Hanya dalam hitungan beberapa jam lagi, bangsa Indonesia akan menyelenggarakan pesta demokrasi terbesar lima tahunan pada 9 April 2014, besok. Pemilu 2014 adalah pemilu keempat di era Reformasi.
Berbeda dengan era Orde Baru yang hanya diikuti oleh tiga kontestan, pemilu pada era Reformasi diikuti oleh puluhan partai politik. Pemilu 1999 diikuti 48 parpol, Pemilu 2004 diikuti 24 parpol, Pemilu 2009 diikuti 38 parpol, dan Pemilu 2014 akan diikuti oleh 12 parpol. Kebebasan berpolitik yang terbuka di era Reformasi telah memungkinkan lahirnya puluhan parpol baru di tanah air dengan beragam latar belakang ideologinya masing-masing.
Di dalam sistem multipartai ini, tidak ada parpol yang menjadi mayoritas mutlak dengan perolehan suara di atas 50% seperti yang selalu diraih Golkar di zaman Orde Baru. Sistem multipartai saat ini membuat jumlah suara terdistribusi sedemikian rupa ke banyak parpol. Dari pengalaman tiga kali pemilu di era Reformasi, perolehan suara parpol pemenang pemilu bahkan tidak ada yang melebihi 35% dan parpolnya pun berganti-ganti. Ini menunjukkan tidak adanya kekuatan dominan dalam perpolitikan kita, kendati setiap parpol memiliki basis massa tradisionalnya masing-masing.

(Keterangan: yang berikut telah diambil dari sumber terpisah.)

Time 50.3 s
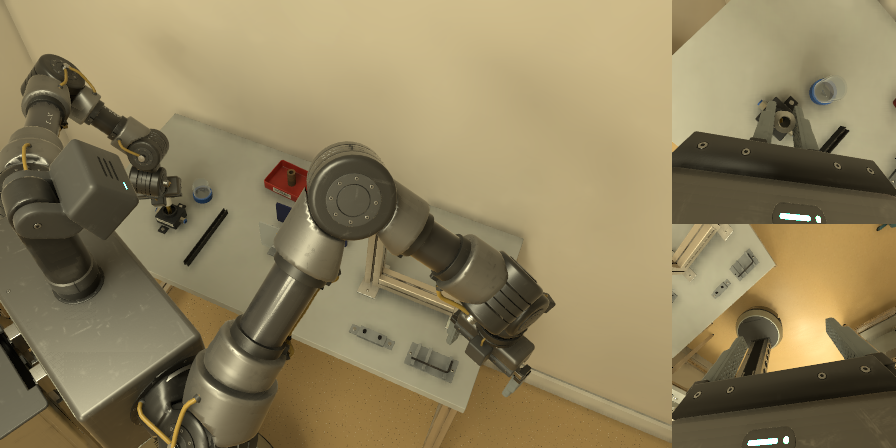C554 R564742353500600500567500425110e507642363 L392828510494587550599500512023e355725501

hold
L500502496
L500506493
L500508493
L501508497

Pada 1999, PDIP selaku pemenang meraih 33,74% suara (153 kursi). Selanjutnya, pada 2004, Golkar tampil sebagai pemenang dengan raihan 21,58% suara (128 kursi). Terakhir pada 2009, Demokrat muncul menjadi pemenang baru dengan perolehan 20,85% suara (150 kursi). Hasil di atas menunjukkan perolehan suara parpol pemenang pertama pemilu cenderung terus menurun atau mengecil dari waktu ke waktu dari 33,74% (1999), 21,58% (2004) menjadi 20,85% (2009). Akankah Pemilu 2014 menghasilkan parpol pemenang dengan capaian suara yang semakin menurun lagi ataukah justru akan ada sebuah kejutan? Tentu para pemilih lah nanti yang akan menjadi penentunya.

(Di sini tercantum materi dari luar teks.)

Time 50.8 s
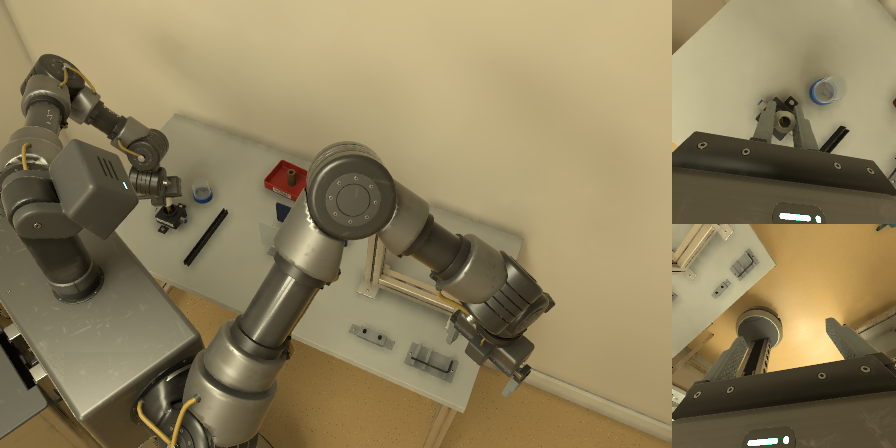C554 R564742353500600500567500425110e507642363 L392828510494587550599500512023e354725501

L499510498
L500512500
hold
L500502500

Pemilu sebagai mekanisme evaluasi
Dalam tradisi demokrasi, pemilu sejatinya merupakan ajang untuk ‘mengadili’ dan ‘mengapresiasi’ parpol. Parpol yang terbukti atau dianggap gagal dan tidak kompeten dalam mengemban kepercayaan rakyat yang telah diberikan pada pemilu sebelumnya akan mendapatkan ‘hukuman’ berupa berkurangnya raihan suaranya. Sebaliknya, parpol yang dianggap berhasil atau cukup kompeten dalam mengemban amanah rakyat cenderung mendapatkan peningkatan suara.
Tabel 1. Perolehan suara parpol peserta Pemilu 1999, 2004 dan 2009
Berkaca pada tiga kali pemilu di Orde Reformasi, persentase suara 5 parpol yaitu PDIP, Golkar, PPP, PKB, dan PAN cenderung mengalami penurunan secara sistematis. Suara PDIP sebagai pemenang Pemilu 1999 yang semula mencapai 33,74% justru terjun bebas menjadi 18,53% pada 2004 dan terus menurun ke angka 14,03% pada 2009. Demikian pula dengan suara parpol-parpol Islam seperti PKB yang semula 12,61%, turun ke angka 10,97% dan terakhir hanya 4,94%.

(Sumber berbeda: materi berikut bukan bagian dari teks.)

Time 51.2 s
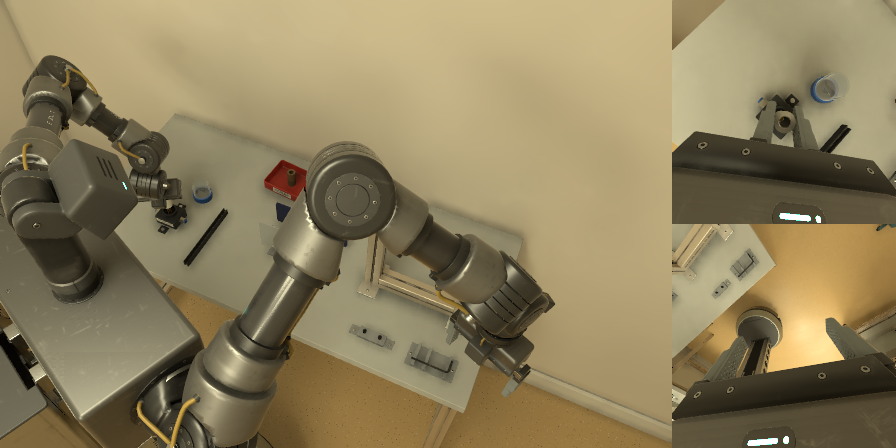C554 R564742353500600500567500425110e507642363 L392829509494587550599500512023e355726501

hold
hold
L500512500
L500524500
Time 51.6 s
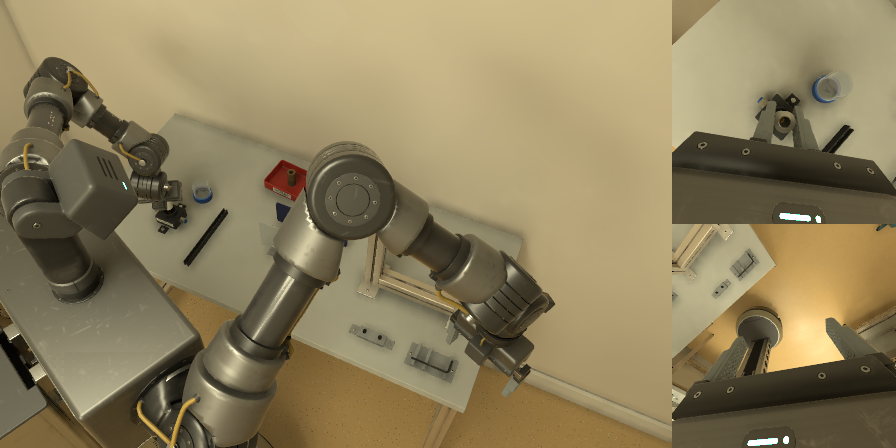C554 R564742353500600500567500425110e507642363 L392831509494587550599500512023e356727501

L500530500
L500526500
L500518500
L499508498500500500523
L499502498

Hanya 2 parpol, yaitu PKS dan Demokrat yang secara konsisten mengalami kenaikan dalam 2 pemilu terakhir. Kepercayaan dan harapan rakyat terhadap kedua parpol ini terlihat terus membesar. Namun, banyaknya kasus korupsi yang mendera kader-kader Demokrat belakangan ini diperkirakan bakal menggerus suara parpol besutan SBY tersebut. Lebih-lebih lagi, pemerintahan SBY yang pada awalnya mendapat kepercayaan sangat besar ternyata menunjukkan kinerja yang semakin tidak memuaskan hingga saat ini. Di sisi lain, PKS tampak sebagai parpol yang memiliki integritas dan kinerja yang semakin positif dari waktu ke waktu.
Golput dan Money Politics
Berdasarkan data KPU, jumlah pemilih pada Pemilu 2014 adalah 186.569.233 orang. Di tangan merekalah pemenang pemilu akan ditentukan. Para pemilih adalah pemilik kedaulatan negeri ini, sementara parpol hanyalah sekadar penyalur aspirasi mereka.